I can’t claim to know him well. I have talked to him only as a fan and
a bookseller. But I can say that when I have met him, he has always been
friendly, approachable and full of humour. As a writer, he’s always seemed to
do whatever gave him the most pleasure. He’s been a huge influence on me as a
writer, and to think that he is so ill is strange and unsettling.

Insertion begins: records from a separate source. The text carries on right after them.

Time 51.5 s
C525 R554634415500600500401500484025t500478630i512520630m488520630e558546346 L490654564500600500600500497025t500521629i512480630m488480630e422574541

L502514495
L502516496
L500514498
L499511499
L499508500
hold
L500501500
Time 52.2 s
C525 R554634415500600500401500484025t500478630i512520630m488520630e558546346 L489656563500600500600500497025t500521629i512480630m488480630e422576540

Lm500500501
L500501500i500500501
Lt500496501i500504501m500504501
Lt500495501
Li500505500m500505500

But he’s not gone yet, and there is one more book to go. On his website
he says that his publishers have brought the date forward so that he can see it
brought to publication. I know that he won’t read this, but all the same, I
felt I had to say something about the affect he’s had on my reading and writing
life.
If you haven’t read Banks, I recommend you go out and do so. The best
remembered books for me are Complicity, The Crow Road, Espedair Street, The
Wasp Factory and on the SF side, Consider Phlebas, Feersum Endjinn, Use of
Weapons and Hydrogen Sonata.
Thank you, Iain. For the encouragement you never knew you gave, for the
entertainment you gave at your readings/events, and for the years of joyful
reading.
1 comment:
I stole, er, borrowed the ending from Espedair Street for my own first novel, Dirty Sweet.
When I visited Scotland I spent some time in Paisley (though not Ferguslie Park, I'm not crazy ;).